Consequentialist world improvement

I just rediscovered an old response to the Extropians List that might be worth reposting. Slight edits.

Communal values

On 06/10/2012 16:17, Tomaz Kristan wrote:

>> If you want to reduce death tolls, focus on self-driving cars.
> Instead of answering terror attacks, just mend you cars?

Sounds eminently sensible. Charlie makes a good point: if we want to make the world better, it might be worth prioritizing fixing the stuff that makes it worse according to the damage it actually makes. Toby Ord and me have been chatting quite a bit about this.

Death

In terms of death (~57 million people per year), the big causes are cardiovascular disease (29%), infectious and parasitic diseases (23%) and cancer (12%). At least the first and last are to a sizeable degree caused or worsened by ageing, which is a massive hidden problem. It has been argued that malnutrition is similarly indirectly involved in 15-60% of the total number of deaths: often not the direct cause, but weakening people so they become vulnerable to other risks. Anything that makes a dent in these saves lives on a scale that is simply staggering; any threat to our ability to treat them (like resistance to antibiotics or anthelmintics) is correspondingly bad.

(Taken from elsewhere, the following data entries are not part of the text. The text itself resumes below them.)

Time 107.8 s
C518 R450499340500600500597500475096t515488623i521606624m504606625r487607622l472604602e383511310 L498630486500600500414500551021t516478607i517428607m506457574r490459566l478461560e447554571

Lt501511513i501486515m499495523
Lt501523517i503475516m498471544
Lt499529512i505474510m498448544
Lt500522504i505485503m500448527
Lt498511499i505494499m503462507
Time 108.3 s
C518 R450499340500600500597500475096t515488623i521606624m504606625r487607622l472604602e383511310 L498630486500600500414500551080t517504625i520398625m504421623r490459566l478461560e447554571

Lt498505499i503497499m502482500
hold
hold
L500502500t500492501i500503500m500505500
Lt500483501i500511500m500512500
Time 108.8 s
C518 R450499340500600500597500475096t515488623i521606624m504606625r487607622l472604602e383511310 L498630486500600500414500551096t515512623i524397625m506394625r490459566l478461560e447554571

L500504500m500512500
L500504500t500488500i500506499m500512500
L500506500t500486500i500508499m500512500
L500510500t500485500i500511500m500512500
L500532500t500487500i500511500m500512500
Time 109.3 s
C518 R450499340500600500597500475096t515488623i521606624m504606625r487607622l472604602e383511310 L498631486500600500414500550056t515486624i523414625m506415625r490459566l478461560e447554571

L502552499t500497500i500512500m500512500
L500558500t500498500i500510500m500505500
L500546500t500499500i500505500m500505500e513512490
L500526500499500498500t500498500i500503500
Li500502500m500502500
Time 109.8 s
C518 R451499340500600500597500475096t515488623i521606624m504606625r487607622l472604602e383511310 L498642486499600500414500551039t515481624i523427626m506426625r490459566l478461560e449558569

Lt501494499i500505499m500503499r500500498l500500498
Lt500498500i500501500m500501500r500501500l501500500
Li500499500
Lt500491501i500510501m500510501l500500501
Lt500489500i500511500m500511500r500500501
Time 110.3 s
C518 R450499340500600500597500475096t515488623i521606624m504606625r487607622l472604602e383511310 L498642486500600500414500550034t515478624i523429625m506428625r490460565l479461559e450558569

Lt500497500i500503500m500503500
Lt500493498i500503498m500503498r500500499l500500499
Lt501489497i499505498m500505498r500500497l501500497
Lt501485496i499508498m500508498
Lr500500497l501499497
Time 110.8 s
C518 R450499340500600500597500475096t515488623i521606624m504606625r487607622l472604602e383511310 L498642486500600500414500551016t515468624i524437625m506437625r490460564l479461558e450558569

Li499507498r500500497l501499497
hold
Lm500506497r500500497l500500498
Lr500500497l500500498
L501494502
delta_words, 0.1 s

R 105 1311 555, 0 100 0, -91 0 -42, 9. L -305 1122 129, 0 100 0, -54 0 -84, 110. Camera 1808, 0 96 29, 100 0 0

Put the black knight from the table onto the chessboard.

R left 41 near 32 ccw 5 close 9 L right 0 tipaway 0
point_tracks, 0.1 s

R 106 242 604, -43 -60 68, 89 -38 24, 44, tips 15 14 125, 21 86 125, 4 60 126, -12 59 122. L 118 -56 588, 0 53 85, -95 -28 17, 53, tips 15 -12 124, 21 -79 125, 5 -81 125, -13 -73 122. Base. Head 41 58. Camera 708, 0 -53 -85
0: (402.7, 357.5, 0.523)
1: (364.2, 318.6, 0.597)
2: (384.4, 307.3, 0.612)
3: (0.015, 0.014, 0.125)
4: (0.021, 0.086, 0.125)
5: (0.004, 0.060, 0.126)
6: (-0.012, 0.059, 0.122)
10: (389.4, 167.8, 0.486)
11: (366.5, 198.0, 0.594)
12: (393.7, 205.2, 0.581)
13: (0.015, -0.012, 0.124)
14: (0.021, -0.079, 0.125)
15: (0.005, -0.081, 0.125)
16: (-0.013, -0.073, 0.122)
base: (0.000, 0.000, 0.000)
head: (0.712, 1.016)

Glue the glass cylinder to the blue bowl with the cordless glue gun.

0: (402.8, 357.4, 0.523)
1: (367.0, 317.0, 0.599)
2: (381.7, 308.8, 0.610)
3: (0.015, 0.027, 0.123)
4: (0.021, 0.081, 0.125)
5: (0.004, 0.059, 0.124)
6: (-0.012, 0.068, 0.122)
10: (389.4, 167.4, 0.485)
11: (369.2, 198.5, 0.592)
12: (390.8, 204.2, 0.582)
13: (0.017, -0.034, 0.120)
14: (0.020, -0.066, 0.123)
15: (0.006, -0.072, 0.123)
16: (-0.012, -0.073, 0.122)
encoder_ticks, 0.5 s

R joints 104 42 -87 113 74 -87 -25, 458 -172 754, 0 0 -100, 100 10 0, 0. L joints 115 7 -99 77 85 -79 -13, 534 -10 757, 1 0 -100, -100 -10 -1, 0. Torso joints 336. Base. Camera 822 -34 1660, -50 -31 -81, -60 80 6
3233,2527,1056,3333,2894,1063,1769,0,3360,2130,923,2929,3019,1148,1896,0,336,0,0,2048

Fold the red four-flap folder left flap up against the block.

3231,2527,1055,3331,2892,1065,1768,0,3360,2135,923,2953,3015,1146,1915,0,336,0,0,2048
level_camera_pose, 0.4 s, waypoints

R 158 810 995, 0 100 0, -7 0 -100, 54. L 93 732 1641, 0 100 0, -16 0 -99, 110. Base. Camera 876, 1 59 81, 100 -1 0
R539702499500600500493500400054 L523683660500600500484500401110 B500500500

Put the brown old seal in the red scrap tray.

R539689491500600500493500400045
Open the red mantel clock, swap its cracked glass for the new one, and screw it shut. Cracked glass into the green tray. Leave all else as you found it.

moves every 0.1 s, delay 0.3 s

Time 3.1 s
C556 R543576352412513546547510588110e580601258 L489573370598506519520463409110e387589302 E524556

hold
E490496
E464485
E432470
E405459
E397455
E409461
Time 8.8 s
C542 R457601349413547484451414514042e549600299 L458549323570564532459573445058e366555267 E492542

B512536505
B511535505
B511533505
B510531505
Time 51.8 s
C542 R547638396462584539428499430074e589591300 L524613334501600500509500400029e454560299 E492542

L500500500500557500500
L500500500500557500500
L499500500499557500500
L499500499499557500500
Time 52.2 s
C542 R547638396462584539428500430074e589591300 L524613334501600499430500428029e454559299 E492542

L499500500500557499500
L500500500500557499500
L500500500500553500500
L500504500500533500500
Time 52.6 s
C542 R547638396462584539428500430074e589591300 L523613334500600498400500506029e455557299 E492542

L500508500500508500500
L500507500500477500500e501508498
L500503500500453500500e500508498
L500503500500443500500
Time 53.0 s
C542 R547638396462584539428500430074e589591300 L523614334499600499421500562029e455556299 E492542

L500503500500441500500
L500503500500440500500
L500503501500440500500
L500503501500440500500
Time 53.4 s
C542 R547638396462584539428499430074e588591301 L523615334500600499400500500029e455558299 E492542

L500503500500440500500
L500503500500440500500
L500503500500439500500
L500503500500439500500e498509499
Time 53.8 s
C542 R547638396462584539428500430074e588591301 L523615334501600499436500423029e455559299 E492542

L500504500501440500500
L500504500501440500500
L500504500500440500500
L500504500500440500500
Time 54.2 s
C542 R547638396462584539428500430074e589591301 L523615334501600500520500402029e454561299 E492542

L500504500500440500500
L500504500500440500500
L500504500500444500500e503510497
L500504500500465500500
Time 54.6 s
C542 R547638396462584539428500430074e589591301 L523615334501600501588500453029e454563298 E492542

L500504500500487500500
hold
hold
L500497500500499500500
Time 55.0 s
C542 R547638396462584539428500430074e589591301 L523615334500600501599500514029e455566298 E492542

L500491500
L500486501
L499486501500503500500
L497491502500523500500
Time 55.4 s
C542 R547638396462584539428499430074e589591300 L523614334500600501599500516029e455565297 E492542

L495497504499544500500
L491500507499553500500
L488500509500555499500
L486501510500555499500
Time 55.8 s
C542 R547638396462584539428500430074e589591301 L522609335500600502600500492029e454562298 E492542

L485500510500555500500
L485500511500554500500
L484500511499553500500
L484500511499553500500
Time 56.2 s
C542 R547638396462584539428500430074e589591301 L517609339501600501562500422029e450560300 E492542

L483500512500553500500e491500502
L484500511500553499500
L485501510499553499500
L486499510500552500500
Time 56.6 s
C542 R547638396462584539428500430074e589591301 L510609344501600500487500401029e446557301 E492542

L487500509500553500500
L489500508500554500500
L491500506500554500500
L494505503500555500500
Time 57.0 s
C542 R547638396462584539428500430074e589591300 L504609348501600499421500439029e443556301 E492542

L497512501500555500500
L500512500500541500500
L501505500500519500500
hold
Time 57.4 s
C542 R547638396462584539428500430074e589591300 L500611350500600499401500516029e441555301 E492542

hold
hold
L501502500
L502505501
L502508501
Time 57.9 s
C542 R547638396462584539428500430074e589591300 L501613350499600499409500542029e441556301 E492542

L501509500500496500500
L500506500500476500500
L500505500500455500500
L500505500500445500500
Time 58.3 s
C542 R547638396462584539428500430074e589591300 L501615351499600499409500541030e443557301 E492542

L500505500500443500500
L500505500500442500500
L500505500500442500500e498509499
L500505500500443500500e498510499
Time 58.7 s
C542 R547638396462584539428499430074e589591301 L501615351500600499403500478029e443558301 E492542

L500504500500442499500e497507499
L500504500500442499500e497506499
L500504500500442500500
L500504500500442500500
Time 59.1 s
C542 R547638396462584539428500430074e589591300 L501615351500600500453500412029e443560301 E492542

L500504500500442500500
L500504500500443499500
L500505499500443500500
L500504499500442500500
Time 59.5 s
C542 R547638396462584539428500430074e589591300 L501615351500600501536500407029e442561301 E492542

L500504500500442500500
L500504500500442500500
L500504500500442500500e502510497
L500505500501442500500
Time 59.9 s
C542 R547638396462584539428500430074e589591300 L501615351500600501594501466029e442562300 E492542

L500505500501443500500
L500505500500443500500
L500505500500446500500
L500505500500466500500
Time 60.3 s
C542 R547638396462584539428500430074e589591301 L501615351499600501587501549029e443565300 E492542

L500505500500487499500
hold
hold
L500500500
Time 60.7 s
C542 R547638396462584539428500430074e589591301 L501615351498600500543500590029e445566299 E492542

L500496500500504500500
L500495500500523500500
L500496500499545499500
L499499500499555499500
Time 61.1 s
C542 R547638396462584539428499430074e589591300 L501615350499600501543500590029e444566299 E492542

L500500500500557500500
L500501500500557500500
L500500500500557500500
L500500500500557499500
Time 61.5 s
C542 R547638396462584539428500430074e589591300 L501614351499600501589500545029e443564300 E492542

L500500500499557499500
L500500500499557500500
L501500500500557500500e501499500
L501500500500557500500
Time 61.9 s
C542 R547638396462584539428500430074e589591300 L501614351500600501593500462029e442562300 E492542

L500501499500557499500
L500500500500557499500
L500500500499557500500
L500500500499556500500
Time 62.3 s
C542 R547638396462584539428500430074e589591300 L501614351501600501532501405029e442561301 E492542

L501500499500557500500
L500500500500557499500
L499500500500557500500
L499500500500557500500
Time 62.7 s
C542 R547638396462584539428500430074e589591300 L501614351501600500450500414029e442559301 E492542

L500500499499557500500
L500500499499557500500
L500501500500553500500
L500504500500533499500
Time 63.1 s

Unintentional injuries are responsible for 6% of deaths, just behind respiratory diseases 6.5%. Road traffic alone is responsible for 2% of all deaths: even 1% safer cars would save 11,400 lives per year. If everybody reached Swedish safety (2.9 deaths per 100,000 people per year) it would save around 460,000 lives per year – one Antwerp per year.

Now, intentional injuries are responsible for 2.8% of all deaths. Of these suicide is responsible for 1.53% of total death rate, violence 0.98% and war 0.3%. Yes, all wars killed about the same number of people as were killed by meningitis, and slightly more than the people who died of syphilis. In terms of absolute numbers we might be much better off improving antibiotic treatments and suicide hotlines than trying to stop the wars. And terrorism is so small that it doesn’t really show up: even the highest estimates put the median fatalities per year in the low thousands.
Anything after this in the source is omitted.